There's also the problem of how we should sort the RSS feed, which is meant to have the "newest" content at the top of the XML document. RSS users haven't ever complained to me, so I may just preserve the same behavior on RSS (or, when we introduce the ability to sort trips by creation date, we could make that the RSS behavior).

I think I may separately take a stab at improving discoverability. There's probably room to quickly improve the means by which people view trips:

I think the problems we're seeing here are basically side effects of increased usage of the site; it's being used in ways we never expected. For many years, the furthest-out trips were no more than a week away. With recurring yoga session, climbing gym shuttles, and celebrating strangers' birthdays, the trip list has changed a lot.

I think the site works great

Hah, I don't! Sure, it runs fast, has no known backend exceptions, and has strong uptime but it's absolutely terribly designed. I've never claimed to be a good designer! Feedback's always appreciated.

DavidCain commented 1 year ago

I'll leave this issue open for now. Unless others have suggestions, I'll probably do what @kcamenzind suggests above and close this out (I have time tonight & tomorrow night, will probably make the changes then).

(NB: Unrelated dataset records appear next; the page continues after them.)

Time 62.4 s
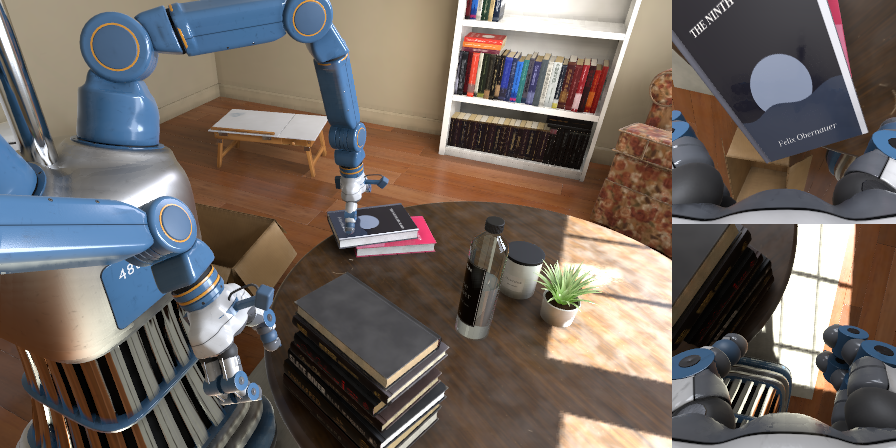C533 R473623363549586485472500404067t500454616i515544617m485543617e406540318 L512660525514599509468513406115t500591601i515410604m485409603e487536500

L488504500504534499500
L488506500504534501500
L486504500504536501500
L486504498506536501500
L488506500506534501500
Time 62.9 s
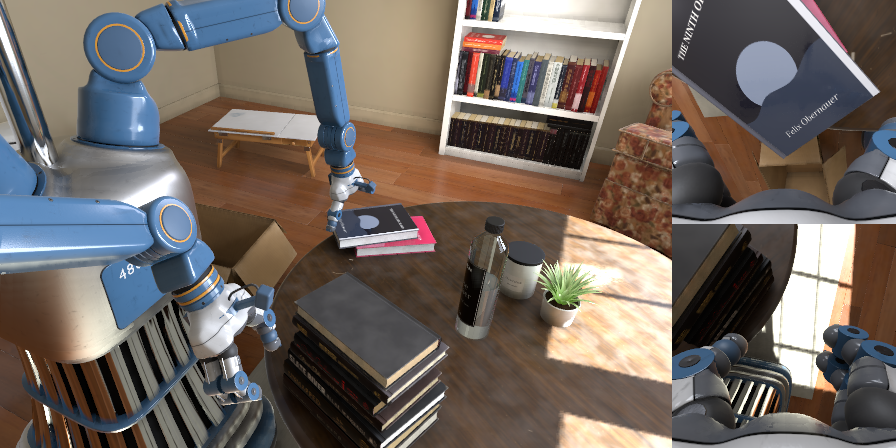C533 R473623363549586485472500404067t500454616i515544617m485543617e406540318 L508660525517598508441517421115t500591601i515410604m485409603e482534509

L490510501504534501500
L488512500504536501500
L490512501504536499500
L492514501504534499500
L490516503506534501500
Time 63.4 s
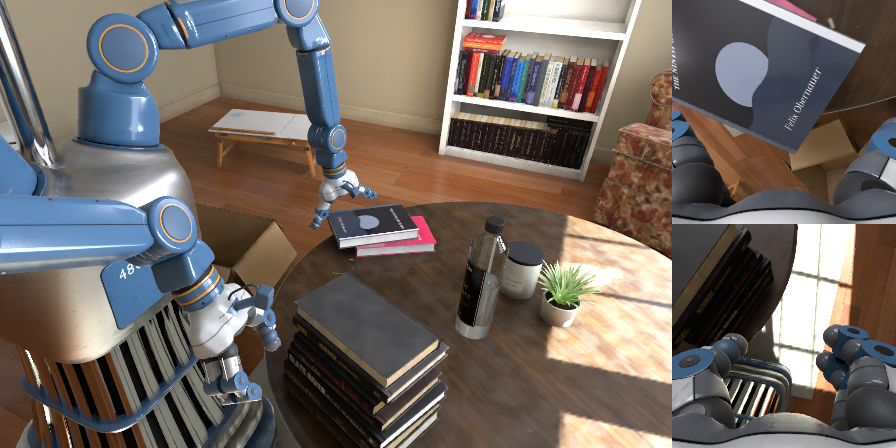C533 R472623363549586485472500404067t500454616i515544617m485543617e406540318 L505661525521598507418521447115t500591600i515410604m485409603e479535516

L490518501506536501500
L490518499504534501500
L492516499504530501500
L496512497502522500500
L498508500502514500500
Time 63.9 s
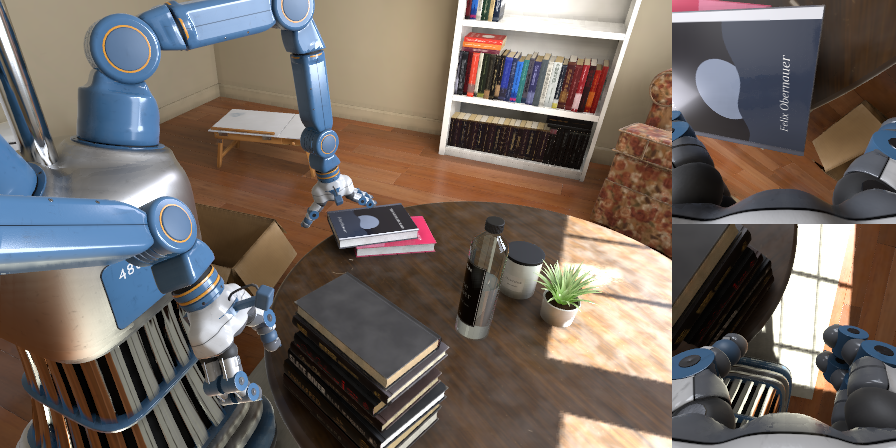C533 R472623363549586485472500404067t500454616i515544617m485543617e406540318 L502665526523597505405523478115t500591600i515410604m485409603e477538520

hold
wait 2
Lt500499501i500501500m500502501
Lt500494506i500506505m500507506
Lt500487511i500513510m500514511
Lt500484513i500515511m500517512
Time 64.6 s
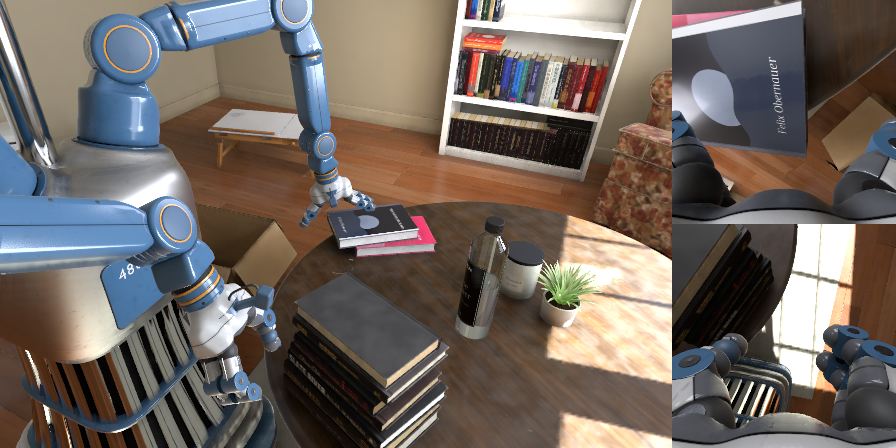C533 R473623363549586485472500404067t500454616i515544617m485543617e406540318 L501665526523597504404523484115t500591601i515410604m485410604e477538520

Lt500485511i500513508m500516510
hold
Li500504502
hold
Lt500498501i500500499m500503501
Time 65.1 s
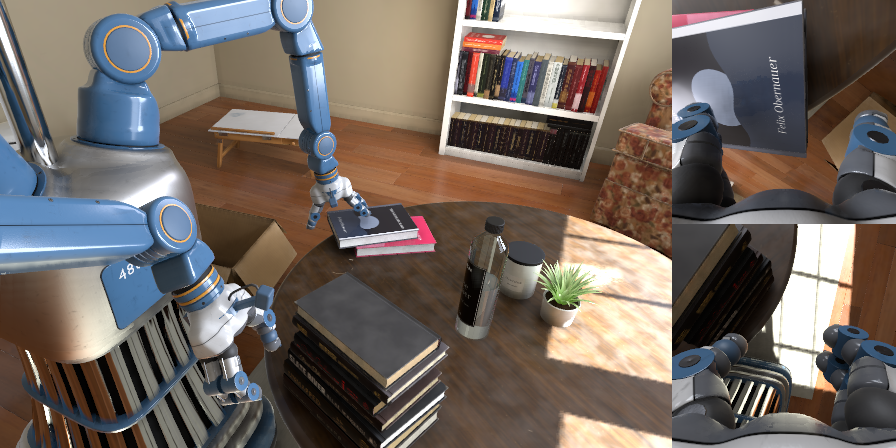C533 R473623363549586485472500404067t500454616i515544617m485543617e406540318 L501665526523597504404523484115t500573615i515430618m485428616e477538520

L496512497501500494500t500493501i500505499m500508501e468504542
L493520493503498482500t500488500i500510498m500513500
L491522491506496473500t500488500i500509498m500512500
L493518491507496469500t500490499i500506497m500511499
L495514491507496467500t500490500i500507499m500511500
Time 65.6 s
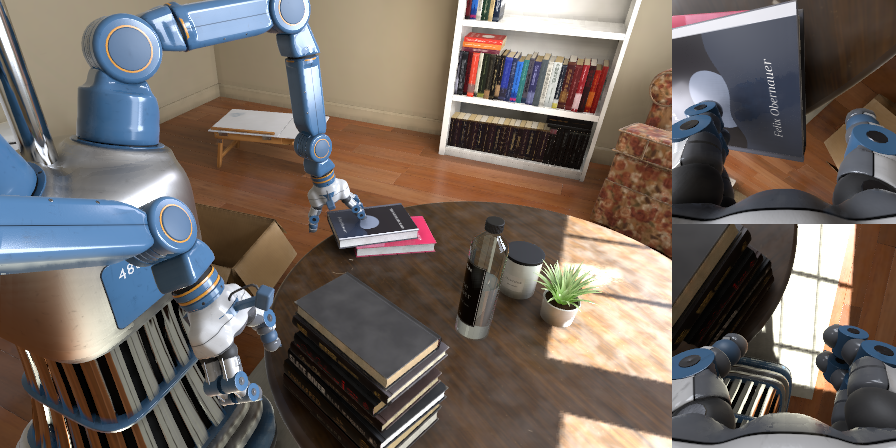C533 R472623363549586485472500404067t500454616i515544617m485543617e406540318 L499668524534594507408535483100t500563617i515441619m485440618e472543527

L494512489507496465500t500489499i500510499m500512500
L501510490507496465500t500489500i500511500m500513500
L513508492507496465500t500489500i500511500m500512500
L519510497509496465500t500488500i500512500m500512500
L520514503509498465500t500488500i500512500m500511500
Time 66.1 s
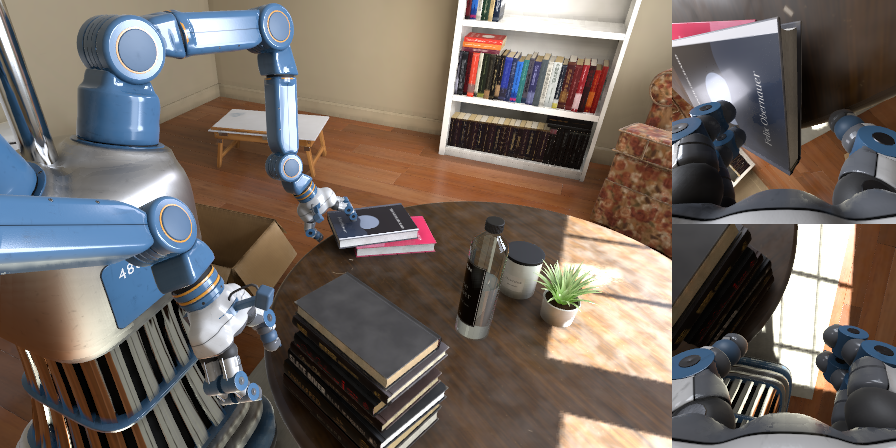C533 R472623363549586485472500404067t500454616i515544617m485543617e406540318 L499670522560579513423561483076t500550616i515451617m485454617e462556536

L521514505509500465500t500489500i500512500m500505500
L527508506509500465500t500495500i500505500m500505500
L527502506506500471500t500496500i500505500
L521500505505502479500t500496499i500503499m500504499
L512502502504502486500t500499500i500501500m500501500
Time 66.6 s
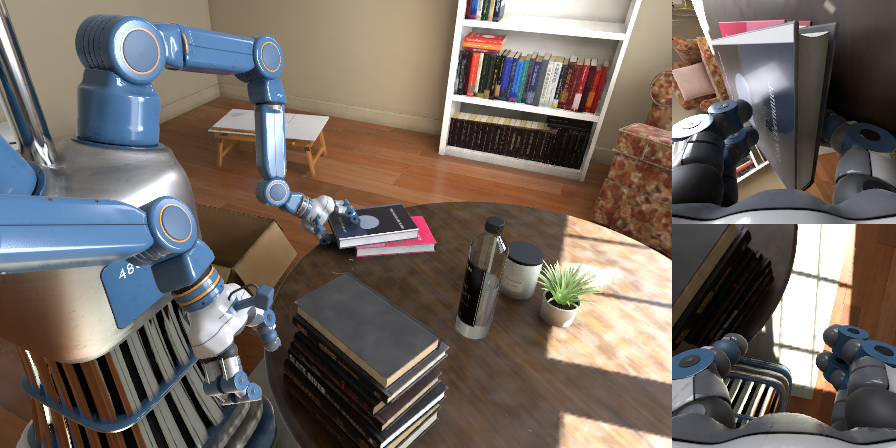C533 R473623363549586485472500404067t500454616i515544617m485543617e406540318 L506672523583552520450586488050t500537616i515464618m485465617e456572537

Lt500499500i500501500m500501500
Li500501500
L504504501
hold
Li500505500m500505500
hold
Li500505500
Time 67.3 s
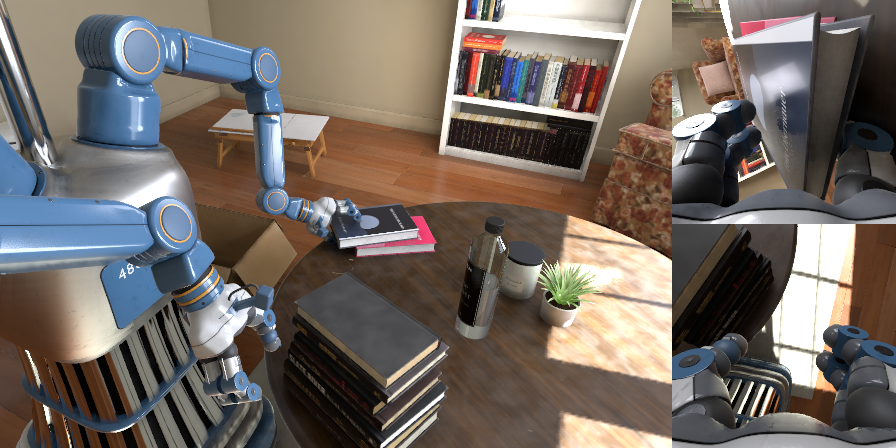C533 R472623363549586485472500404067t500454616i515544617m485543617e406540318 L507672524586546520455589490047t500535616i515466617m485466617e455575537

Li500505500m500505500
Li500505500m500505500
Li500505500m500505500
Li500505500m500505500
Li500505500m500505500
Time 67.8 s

DavidCain commented 1 year ago

Okay, cool -- I made the change! I also added the ability to quickly see whether a trip is in the lottery stage, open to signups, etc. I think the ability to quickly view that status (and to sort by it) should help alleviate concerns about participants who are mostly interested in figuring out what trips are newly-posted, which are already full, and which are open now.

rbommel commented 1 year ago

@DavidCain, thank you! This idea of having the status also as a column is great!